You can't because the PHP PDO driver doesn't support fractional seconds in timestamps. A work around is to select the timestamp as a string instead so the PDO driver doesn't know its really a timestamp, simply by doing $query->selectRaw(DB::raw("CONCAT(my_date_column) as my_date_column"))
however this means you can't use the default select for all fields so querying becomes a real pain. Also you need to override getDateFormat on the model.
// override to include micro seconds when dates are put into mysql.

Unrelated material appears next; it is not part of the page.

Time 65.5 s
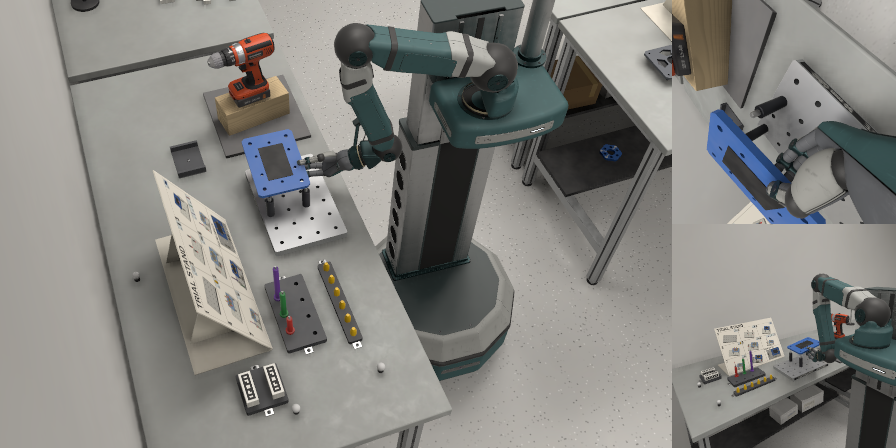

protected function getDateFormat()
{
return 'Y-m-d H:i:s.u';
}
Finally in your migration rather than nullableTimestamps, outside of the Schema callback do:
DB::statement("ALTER TABLE `$tableName` ADD COLUMN created_at TIMESTAMP(3) NULL");
Note this example was for 3 decimal places however you can have up to 6 if you like, by changing the 3 to a 6 in two places, in the alter table and in the sprintf and also adjusting the multiplier * 1000 to 1000000 for 6.
Hopefully some day PHP PDO will be updated to fix this, but its been over 5 years and nothings changed so I don't have my hopes up. In case you are interested in the details, see this bug report:
http://grokbase.com/t/php/php-bugs/11524dvh68/php-bug-bug-54648-new-pdo-forces-format-of-datetime-fields
I found that link in this other answer which might help you more understand the issue:
https://stackoverflow.com/a/22990991/259521
PHP is really showing its age lately, and I would consider this issue one of my reasons for considering moving to the more modern Node.js.